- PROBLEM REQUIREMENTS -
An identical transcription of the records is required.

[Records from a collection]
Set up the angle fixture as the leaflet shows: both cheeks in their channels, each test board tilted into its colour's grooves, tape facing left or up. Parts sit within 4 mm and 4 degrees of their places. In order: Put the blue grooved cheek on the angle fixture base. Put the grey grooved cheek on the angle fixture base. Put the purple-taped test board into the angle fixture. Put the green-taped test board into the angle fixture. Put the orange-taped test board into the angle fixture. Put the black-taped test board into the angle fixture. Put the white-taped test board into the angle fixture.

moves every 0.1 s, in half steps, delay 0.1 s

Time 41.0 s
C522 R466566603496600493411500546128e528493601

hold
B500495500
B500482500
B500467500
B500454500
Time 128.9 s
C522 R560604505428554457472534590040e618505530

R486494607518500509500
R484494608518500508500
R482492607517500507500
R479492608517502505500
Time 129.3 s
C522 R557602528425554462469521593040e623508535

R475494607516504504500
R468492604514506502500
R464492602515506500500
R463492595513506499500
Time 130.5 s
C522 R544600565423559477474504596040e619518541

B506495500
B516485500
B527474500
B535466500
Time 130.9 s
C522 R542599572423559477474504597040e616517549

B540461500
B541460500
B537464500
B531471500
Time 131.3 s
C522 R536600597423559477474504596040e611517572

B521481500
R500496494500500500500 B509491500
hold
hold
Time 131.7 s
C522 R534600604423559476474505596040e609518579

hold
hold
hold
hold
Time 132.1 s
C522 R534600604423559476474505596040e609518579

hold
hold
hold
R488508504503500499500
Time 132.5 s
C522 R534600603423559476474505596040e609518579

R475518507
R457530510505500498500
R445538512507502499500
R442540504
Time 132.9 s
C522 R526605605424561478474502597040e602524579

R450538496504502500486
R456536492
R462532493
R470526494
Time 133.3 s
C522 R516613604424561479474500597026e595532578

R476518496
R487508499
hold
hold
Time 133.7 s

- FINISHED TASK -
Set up the angle fixture as the leaflet shows: both cheeks in their channels, each test board tilted into its colour's grooves, tape facing left or up. Parts sit within 4 mm and 4 degrees of their places. In order: Put the blue grooved cheek on the angle fixture base. Put the grey grooved cheek on the angle fixture base. Put the purple-taped test board into the angle fixture. Put the green-taped test board into the angle fixture. Put the orange-taped test board into the angle fixture. Put the black-taped test board into the angle fixture. Put the white-taped test board into the angle fixture.

moves every 0.1 s, in half steps, delay 0.1 s

Time 41.0 s
C522 R466566603496600493411500546128e528493601

hold
B500495500
B500482500
B500467500
B500454500
Time 128.9 s
C522 R560604505428554457472534590040e618505530

R486494607518500509500
R484494608518500508500
R482492607517500507500
R479492608517502505500
Time 129.3 s
C522 R557602528425554462469521593040e623508535

R475494607516504504500
R468492604514506502500
R464492602515506500500
R463492595513506499500
Time 130.5 s
C522 R544600565423559477474504596040e619518541

B506495500
B516485500
B527474500
B535466500
Time 130.9 s
C522 R542599572423559477474504597040e616517549

B540461500
B541460500
B537464500
B531471500
Time 131.3 s
C522 R536600597423559477474504596040e611517572

B521481500
R500496494500500500500 B509491500
hold
hold
Time 131.7 s
C522 R534600604423559476474505596040e609518579

hold
hold
hold
hold
Time 132.1 s
C522 R534600604423559476474505596040e609518579

hold
hold
hold
R488508504503500499500
Time 132.5 s
C522 R534600603423559476474505596040e609518579

R475518507
R457530510505500498500
R445538512507502499500
R442540504
Time 132.9 s
C522 R526605605424561478474502597040e602524579

R450538496504502500486
R456536492
R462532493
R470526494
Time 133.3 s
C522 R516613604424561479474500597026e595532578

R476518496
R487508499
hold
hold
Time 133.7 s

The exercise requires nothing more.